From a broader perspective, the findings herald significant implications for modeling terrestrial carbon cycle feedbacks in Earth system models. Current predictive frameworks often assume static or minimal carbon costs associated with nutrient uptake. This research clearly indicates that carbon demands for nitrogen assimilation are dynamic and sensitive to climate changes, requiring explicit representation in models to improve forecasts of ecosystem carbon storage, productivity, and resilience under future climate scenarios.

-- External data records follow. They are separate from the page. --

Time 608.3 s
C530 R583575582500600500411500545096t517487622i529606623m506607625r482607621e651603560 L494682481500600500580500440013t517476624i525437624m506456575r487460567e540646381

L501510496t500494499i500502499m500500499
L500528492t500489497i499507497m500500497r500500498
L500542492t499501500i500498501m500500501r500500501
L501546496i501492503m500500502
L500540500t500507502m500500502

Importantly, these insights also inform carbon management strategies and climate mitigation policies. Understanding that nitrogen assimilation’s carbon cost increases with warming challenges assumptions about ecosystem carbon sinks’ capacity to mitigate atmospheric CO2 rise. It suggests that warming could dampen the net carbon uptake by plants because a larger share of fixed carbon is diverted towards nutrient acquisition rather than biomass accumulation, altering the carbon balance in forested and non-forested landscapes alike.
Beyond carbon cycling, the study contributes to our understanding of plant physiological ecology by quantifying the metabolic investment plants allocate towards managing their nitrogen economy amidst changing environmental conditions. It highlights the critical role of nutrient availability and energy allocation trade-offs in determining plant growth and ecosystem productivity, especially in the face of anthropogenic climate forcing.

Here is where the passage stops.